July 27, 2009

Think like a user, not a programmer

Filed under: Automation — Marcus Tettmar @ 3:23 pm

I just helped out a customer who was getting increasingly frustrated trying to get a macro to select a menu. The menu shortcut key was “g” and all he was trying to do was send Alt-g to the window. But whatever he tried he couldn’t get it to work.

Being an experienced programmer who had built Windows interfaces he had assumed that ALT-g (Alt together with “g”) would work:

Press ALT
Send>g
Release ALT

But nothing happened. He added waits in all sorts of various places but no cigar.

Eventually he called me up for a BeamYourScreen session and I took a look. I went back to basics, and tried the app out manually, making no assumptions. I entered ALT-G (g together with the ALT key) and found nothing happened. I then pressed the ALT key and released it. The app focused the first “File” submenu. I then hit “g” on its own and the required menu opened. Bingo.
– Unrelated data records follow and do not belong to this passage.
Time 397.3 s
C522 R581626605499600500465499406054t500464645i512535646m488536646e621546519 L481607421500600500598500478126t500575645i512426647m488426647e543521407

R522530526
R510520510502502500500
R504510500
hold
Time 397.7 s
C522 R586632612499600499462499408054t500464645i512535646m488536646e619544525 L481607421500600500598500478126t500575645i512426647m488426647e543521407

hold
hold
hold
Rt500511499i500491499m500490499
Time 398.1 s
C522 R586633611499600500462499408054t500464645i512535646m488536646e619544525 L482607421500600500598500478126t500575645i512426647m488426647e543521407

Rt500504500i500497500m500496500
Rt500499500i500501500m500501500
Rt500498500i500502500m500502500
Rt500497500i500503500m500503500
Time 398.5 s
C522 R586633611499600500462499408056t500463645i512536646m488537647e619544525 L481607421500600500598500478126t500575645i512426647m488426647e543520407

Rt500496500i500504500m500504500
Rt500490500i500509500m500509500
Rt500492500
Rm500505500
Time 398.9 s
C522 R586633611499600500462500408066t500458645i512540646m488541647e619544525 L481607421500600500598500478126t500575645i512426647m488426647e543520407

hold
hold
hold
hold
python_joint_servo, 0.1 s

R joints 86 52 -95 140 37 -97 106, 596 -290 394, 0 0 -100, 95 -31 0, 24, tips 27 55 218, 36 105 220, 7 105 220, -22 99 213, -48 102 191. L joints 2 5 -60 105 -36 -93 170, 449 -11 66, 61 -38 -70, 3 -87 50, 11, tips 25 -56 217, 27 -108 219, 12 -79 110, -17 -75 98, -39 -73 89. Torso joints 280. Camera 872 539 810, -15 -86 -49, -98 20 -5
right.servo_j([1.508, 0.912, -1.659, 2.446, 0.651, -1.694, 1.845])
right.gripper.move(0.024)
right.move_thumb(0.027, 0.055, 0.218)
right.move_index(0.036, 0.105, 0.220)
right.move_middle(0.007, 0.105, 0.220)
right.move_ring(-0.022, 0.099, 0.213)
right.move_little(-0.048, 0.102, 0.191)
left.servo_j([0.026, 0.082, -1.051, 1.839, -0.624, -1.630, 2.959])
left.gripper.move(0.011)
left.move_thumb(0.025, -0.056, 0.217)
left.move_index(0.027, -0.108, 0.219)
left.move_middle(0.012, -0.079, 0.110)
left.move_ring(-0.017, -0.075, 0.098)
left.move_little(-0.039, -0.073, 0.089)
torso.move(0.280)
Turns out the app doesn’t work the way either of us expected. The shortcuts should work when sent with the ALT key held down. But that wasn’t the case. One had to press ALT, release it, then send the shortcut character on its own. So the working code was:

Press ALT
Release ALT
Send>g

The mistake here was making assumptions based on our expectations and prior knowledge. A less experienced user may actually have got it working sooner by not taking anything for granted.

The trick to automating an app is to go back to basics, break it down and actually watch what you do. If my customer had actually tried it manually and taken a closer note of what exact keystrokes he had pushed, he would have made progress faster, instead of assuming that the app worked the way any UI guru would expect, and blaming the macro when it didn’t.

Think like a user not a programmer. To automate something first try it manually, write down or remember what sequence worked then replicate that in the macro – just as I preach in the Beginner’s Guide and Getting Started Guide.

No matter how technical you might be, this getting started guide is helpful.